Pero si el trabajo escolar se emprende con la idea de que el fenómeno natural
ha sido objeto de naturalización (por la sociedad, por el proceso de
aprendizaje, por la economía libidinal del sujeto), los esfuerzos estarán puestos
en la desnaturalización del fenómeno y, en consecuencia, en su ordenamiento, a partir del saber. «La cultura
científica —dice Bachelard— debe determinar profundas modificaciones en el pensamiento»
[p.13]. «El conocimiento es una evolución del espíritu [...] busca en lo real
aquello que contradice conocimientos anteriores [...] La experiencia nueva dice
no a la experiencia anterior [...]
Pero éste “no” nunca es definitivo» [p.12].
En
este sentido, el fenómeno se produce, se enriquece, tanto en función de sí
mismo (el saber ha agregado objetos a la realidad), como de nuestras posibilidades
de comprensión. Así las cosas, para la percepción naturalizada hay un solo fenómeno
(aunque se lo considere insondable) y diversas posturas frente a él, democráticamente
admisibles (se dice hoy); de tal manera, la suma de irracionalidad es
inagotable [p.10], no hay principio de finitización: hacer valer políticamente
todos los enunciados, produce enunciados ad
infinitum. En cambio, para la comprensión hay cuatro tipos de fenómeno, y
sólo son admisibles las posturas racionalmente válidas; de tal manera, la suma
de racionalidad tiene límites (hay principio de finitización: no todo enunciado
vale y la formalización detiene el sentido, la interpretación). Los siguientes
serían los cuatro tipos de fenómeno:
1. Naturalizado (fetiche, doxa). Que el pensamiento racional desnaturaliza.
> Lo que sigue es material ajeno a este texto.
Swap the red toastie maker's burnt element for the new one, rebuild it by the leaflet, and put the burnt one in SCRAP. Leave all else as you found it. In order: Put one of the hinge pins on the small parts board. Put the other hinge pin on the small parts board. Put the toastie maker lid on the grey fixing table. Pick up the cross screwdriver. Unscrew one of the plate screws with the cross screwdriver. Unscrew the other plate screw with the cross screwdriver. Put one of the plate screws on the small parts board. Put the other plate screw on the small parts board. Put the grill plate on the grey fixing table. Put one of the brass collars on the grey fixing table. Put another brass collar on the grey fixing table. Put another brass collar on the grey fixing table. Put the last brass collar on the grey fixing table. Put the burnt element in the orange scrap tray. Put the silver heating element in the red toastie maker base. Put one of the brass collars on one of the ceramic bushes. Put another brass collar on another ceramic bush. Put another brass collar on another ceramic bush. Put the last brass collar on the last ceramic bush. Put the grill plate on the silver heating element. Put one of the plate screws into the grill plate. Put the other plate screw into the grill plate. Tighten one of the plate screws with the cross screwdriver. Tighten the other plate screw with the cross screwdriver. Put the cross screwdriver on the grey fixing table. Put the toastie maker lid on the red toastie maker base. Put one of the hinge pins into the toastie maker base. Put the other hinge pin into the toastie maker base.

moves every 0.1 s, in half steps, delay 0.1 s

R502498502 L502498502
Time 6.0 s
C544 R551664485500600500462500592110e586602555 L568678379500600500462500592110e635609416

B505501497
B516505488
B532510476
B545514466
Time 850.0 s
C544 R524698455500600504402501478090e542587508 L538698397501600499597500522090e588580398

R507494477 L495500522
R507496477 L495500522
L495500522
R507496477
3. Concreto-real. Que el pensamiento racional desagrega del fenómeno empírico.
4. Residual. Que el pensamiento racional no puede aprehender, pero que delimita.
③
|
Nuestro autor propone la siguiente secuencia, a la
que llama «progreso de la razón»:
Animismo→ Realismo→ Positivismo→ Racionalismo→ Súper-racionalismo
complejo→
Súper-racionalismo dialéctico
Un
conocimiento científico podría atravesar esa secuencia de estados, en ese
orden, aunque no todos los conceptos hayan llegado hasta el último nivel. Habría,
de hecho, un progreso desigual de la ciencia hacia una coherencia racional del
conocimiento; la mínima ordenación del realismo ya introduce factores racionales;
a medida que avanza el pensamiento científico, aumenta el papel prospectivo de
la teoría [p.20].
El
filósofo francés ilustrará este progreso-de-la-razón
con la idea de ‘masa’, como veremos un poco más más adelante. Atrás decíamos
que, hablando específicamente de educación, ese concepto equivaldría a aprendizaje: bajo la idea de que el
conocimiento científico «ordena el pensamiento», aprender sería pasar por esos
estados que constituyen el mencionado progreso-de-la-razón. En principio, todos
somos capaces del racionalismo, pero siempre y cuando seamos jalonados por el
pensamiento científico y venzamos las resistencias propias de cada estado (o
sea, que renunciemos a la satisfacción que nos procura). Pero no consiste en
una evolución natural, pues solemos establecer un estado como dominante, con eventuales
excursiones por otros. Y tampoco hay manera de proponerse ese atravesamiento deliberadamente,
como un buen objetivo educativo, pues quien pretende implementarlo tendría que participar
de esa lógica y, además, ser capaz de mover a otros hacia ella.
Pero,
¿cómo podríamos ir hacia allá si hoy en día, en la escuela, denostamos del
saber y, en la práctica, lo estamos abandonando a favor de otros factores? Con
todo, esos otros factores —valores, democracia, por ejemplo,—si bien son de
indudable importancia, no se conquistan hablando de ellos, pues consisten en efectos de la acción formativa en
dirección al saber, no en productos que se puedan buscar de manera exclusiva y directa.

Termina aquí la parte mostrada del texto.